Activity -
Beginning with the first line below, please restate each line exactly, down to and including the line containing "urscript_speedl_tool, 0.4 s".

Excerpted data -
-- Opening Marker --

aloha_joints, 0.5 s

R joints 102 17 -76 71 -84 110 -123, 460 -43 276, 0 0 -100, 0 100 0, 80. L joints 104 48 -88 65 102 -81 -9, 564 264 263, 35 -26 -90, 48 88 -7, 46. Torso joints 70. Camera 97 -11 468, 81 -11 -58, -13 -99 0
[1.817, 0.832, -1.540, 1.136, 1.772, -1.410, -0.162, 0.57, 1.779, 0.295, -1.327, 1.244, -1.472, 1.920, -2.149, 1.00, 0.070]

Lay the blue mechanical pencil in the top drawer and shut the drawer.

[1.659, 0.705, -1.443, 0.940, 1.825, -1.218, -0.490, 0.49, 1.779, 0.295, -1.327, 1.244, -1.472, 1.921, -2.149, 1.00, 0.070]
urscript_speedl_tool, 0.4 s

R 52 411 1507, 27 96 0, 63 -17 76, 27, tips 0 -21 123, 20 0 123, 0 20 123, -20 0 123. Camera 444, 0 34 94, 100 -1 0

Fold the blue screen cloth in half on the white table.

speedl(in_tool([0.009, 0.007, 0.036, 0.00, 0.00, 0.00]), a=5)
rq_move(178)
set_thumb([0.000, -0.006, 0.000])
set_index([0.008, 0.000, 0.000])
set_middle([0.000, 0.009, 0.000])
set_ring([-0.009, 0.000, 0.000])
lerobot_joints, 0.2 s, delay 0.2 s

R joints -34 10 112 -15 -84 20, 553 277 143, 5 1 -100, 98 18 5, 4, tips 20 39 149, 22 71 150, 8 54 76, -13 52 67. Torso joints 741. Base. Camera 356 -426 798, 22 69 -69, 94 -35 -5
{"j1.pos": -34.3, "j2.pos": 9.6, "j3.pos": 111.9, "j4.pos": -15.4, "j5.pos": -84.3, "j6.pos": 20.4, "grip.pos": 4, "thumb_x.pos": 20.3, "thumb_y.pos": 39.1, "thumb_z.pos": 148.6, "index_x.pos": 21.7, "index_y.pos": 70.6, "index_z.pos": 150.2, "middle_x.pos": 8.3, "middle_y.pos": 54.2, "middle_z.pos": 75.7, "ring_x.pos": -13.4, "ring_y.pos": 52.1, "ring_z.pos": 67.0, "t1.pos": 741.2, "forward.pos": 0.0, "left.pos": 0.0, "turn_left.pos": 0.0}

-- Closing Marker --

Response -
aloha_joints, 0.5 s

R joints 102 17 -76 71 -84 110 -123, 460 -43 276, 0 0 -100, 0 100 0, 80. L joints 104 48 -88 65 102 -81 -9, 564 264 263, 35 -26 -90, 48 88 -7, 46. Torso joints 70. Camera 97 -11 468, 81 -11 -58, -13 -99 0
[1.817, 0.832, -1.540, 1.136, 1.772, -1.410, -0.162, 0.57, 1.779, 0.295, -1.327, 1.244, -1.472, 1.920, -2.149, 1.00, 0.070]

Lay the blue mechanical pencil in the top drawer and shut the drawer.

[1.659, 0.705, -1.443, 0.940, 1.825, -1.218, -0.490, 0.49, 1.779, 0.295, -1.327, 1.244, -1.472, 1.921, -2.149, 1.00, 0.070]
urscript_speedl_tool, 0.4 s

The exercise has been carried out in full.